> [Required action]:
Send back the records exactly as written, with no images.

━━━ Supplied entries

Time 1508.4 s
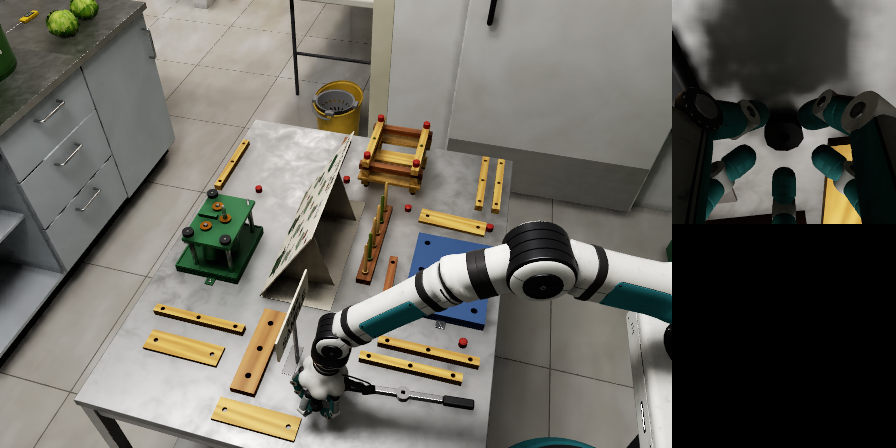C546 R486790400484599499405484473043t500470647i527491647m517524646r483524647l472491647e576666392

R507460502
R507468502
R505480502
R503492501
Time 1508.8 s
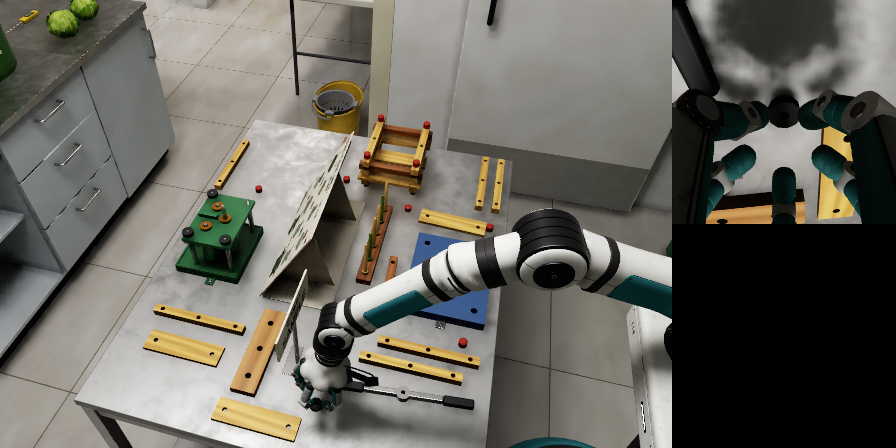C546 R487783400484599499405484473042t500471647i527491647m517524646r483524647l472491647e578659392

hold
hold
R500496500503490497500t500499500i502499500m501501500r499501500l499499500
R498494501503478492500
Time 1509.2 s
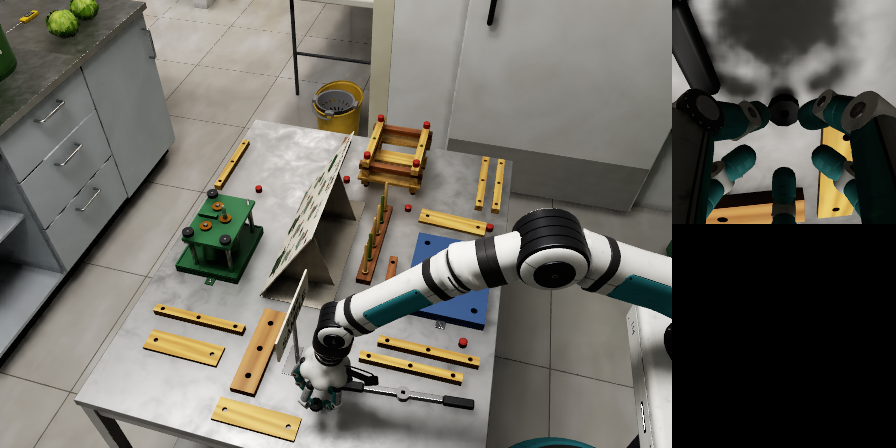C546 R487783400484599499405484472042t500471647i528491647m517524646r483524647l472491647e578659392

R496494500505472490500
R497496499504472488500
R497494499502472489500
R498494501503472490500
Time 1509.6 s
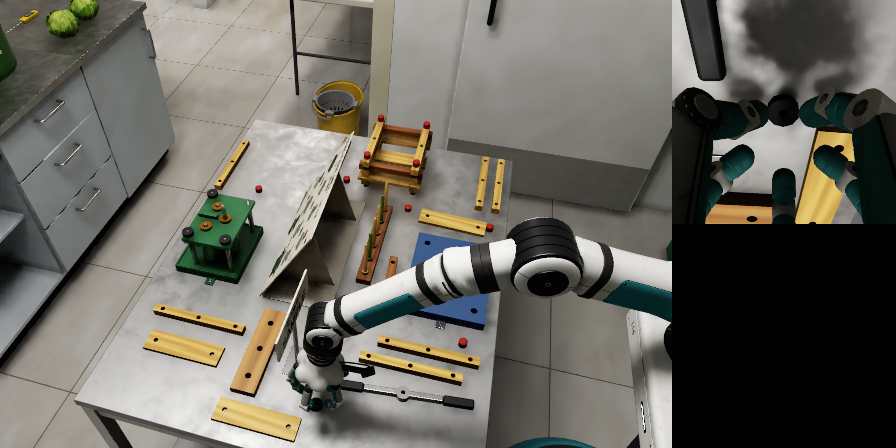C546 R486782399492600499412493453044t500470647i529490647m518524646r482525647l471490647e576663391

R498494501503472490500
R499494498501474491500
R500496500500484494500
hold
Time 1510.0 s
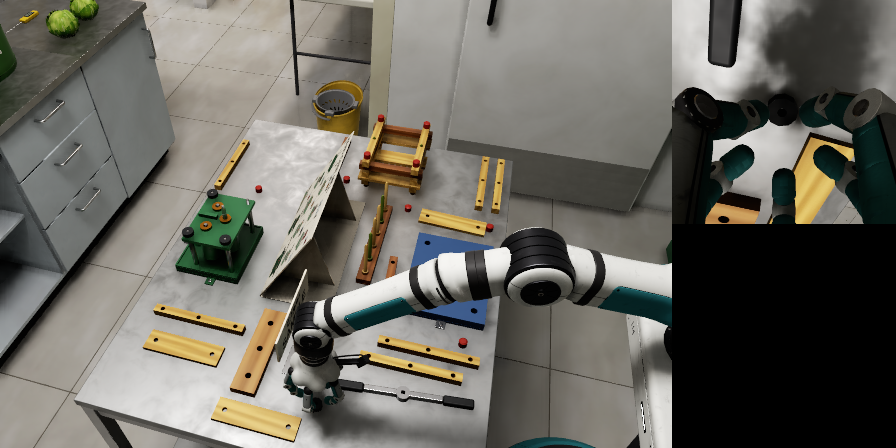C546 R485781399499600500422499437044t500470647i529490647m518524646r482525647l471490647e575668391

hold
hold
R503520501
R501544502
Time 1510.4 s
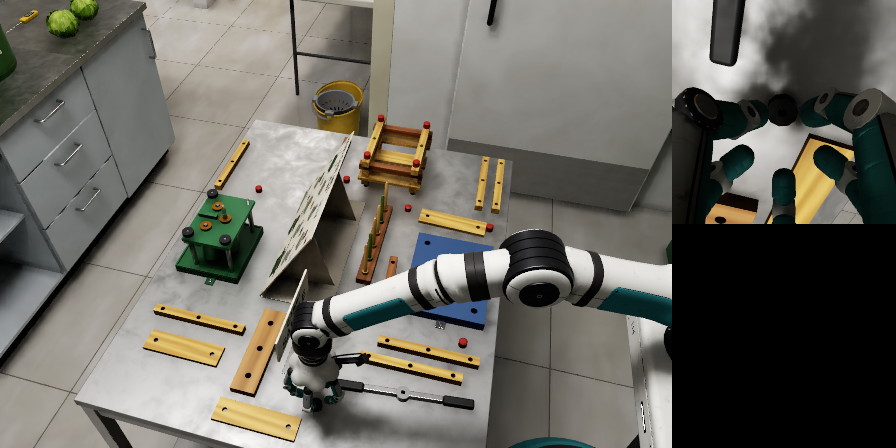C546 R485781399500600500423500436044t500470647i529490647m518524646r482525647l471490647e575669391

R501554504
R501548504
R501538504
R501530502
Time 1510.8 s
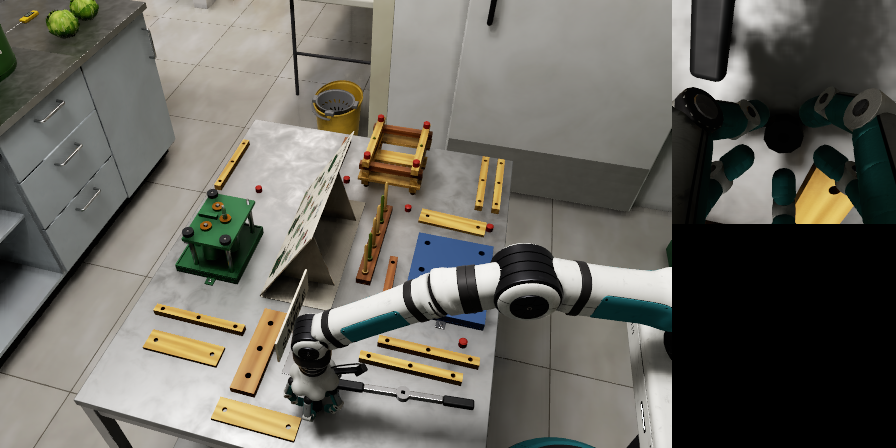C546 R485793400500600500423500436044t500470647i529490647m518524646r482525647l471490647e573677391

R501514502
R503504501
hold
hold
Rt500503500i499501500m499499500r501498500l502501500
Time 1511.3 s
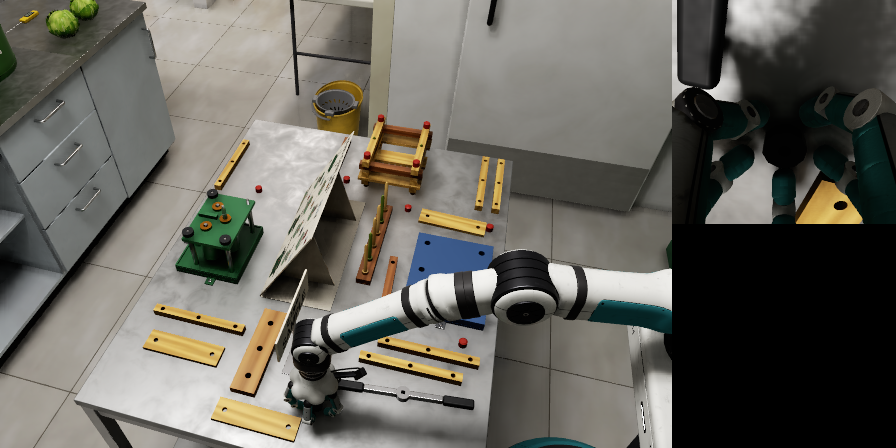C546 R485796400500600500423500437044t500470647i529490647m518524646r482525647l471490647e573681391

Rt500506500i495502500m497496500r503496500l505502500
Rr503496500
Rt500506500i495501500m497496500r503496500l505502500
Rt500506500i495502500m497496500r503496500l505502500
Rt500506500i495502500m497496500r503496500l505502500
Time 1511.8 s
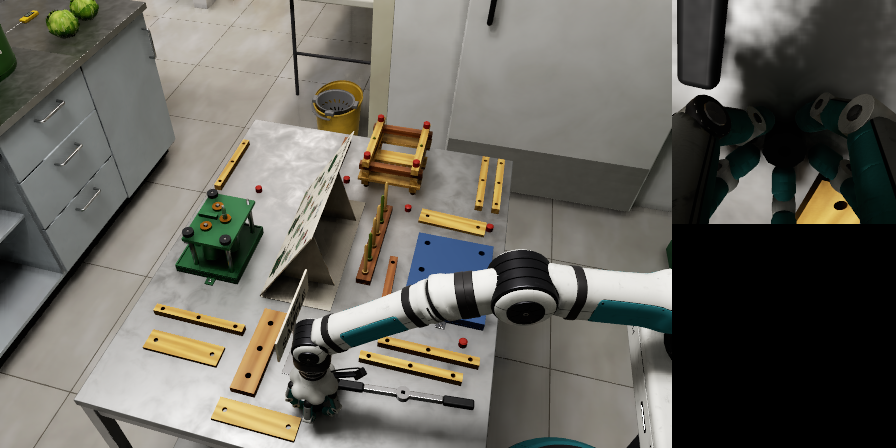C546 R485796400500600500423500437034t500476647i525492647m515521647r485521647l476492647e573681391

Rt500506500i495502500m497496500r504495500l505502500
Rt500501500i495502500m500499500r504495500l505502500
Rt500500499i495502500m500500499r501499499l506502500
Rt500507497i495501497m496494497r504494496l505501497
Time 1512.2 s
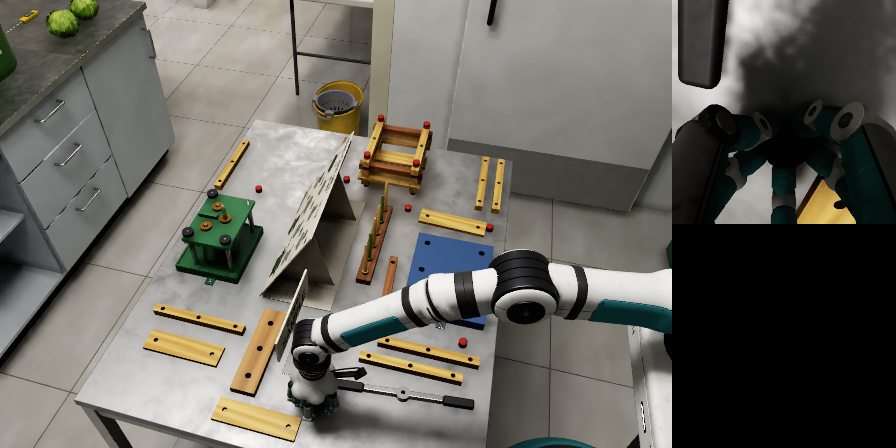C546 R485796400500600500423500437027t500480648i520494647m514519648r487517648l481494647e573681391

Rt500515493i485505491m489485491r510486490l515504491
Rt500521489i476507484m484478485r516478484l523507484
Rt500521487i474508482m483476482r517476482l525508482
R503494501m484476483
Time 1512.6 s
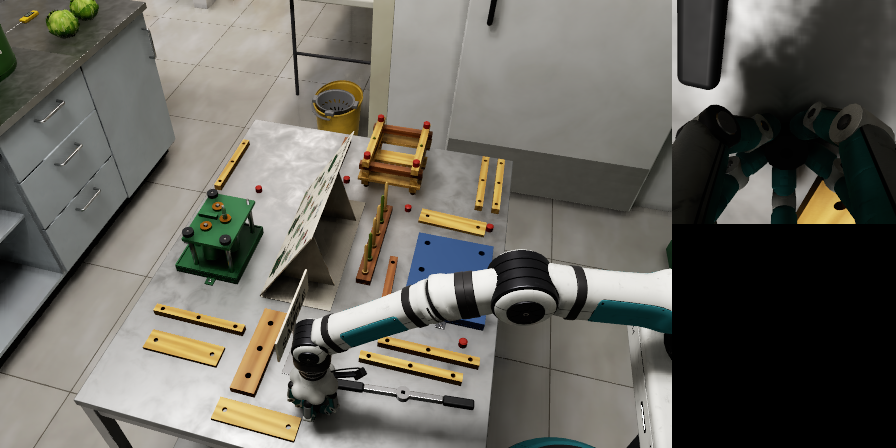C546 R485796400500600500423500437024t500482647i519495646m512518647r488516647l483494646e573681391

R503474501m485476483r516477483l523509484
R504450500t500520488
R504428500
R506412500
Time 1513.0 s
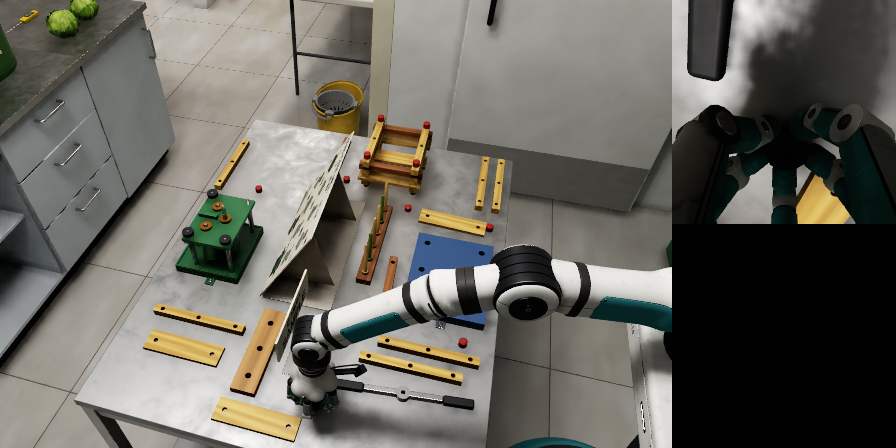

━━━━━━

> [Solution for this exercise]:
Time 1508.4 s
C546 R486790400484599499405484473043t500470647i527491647m517524646r483524647l472491647e576666392

R507460502
R507468502
R505480502
R503492501
Time 1508.8 s
C546 R487783400484599499405484473042t500471647i527491647m517524646r483524647l472491647e578659392

hold
hold
R500496500503490497500t500499500i502499500m501501500r499501500l499499500
R498494501503478492500
Time 1509.2 s
C546 R487783400484599499405484472042t500471647i528491647m517524646r483524647l472491647e578659392

R496494500505472490500
R497496499504472488500
R497494499502472489500
R498494501503472490500
Time 1509.6 s
C546 R486782399492600499412493453044t500470647i529490647m518524646r482525647l471490647e576663391

R498494501503472490500
R499494498501474491500
R500496500500484494500
hold
Time 1510.0 s
C546 R485781399499600500422499437044t500470647i529490647m518524646r482525647l471490647e575668391

hold
hold
R503520501
R501544502
Time 1510.4 s
C546 R485781399500600500423500436044t500470647i529490647m518524646r482525647l471490647e575669391

R501554504
R501548504
R501538504
R501530502
Time 1510.8 s
C546 R485793400500600500423500436044t500470647i529490647m518524646r482525647l471490647e573677391

R501514502
R503504501
hold
hold
Rt500503500i499501500m499499500r501498500l502501500
Time 1511.3 s
C546 R485796400500600500423500437044t500470647i529490647m518524646r482525647l471490647e573681391

Rt500506500i495502500m497496500r503496500l505502500
Rr503496500
Rt500506500i495501500m497496500r503496500l505502500
Rt500506500i495502500m497496500r503496500l505502500
Rt500506500i495502500m497496500r503496500l505502500
Time 1511.8 s
C546 R485796400500600500423500437034t500476647i525492647m515521647r485521647l476492647e573681391

Rt500506500i495502500m497496500r504495500l505502500
Rt500501500i495502500m500499500r504495500l505502500
Rt500500499i495502500m500500499r501499499l506502500
Rt500507497i495501497m496494497r504494496l505501497
Time 1512.2 s
C546 R485796400500600500423500437027t500480648i520494647m514519648r487517648l481494647e573681391

Rt500515493i485505491m489485491r510486490l515504491
Rt500521489i476507484m484478485r516478484l523507484
Rt500521487i474508482m483476482r517476482l525508482
R503494501m484476483
Time 1512.6 s
C546 R485796400500600500423500437024t500482647i519495646m512518647r488516647l483494646e573681391

R503474501m485476483r516477483l523509484
R504450500t500520488
R504428500
R506412500
Time 1513.0 s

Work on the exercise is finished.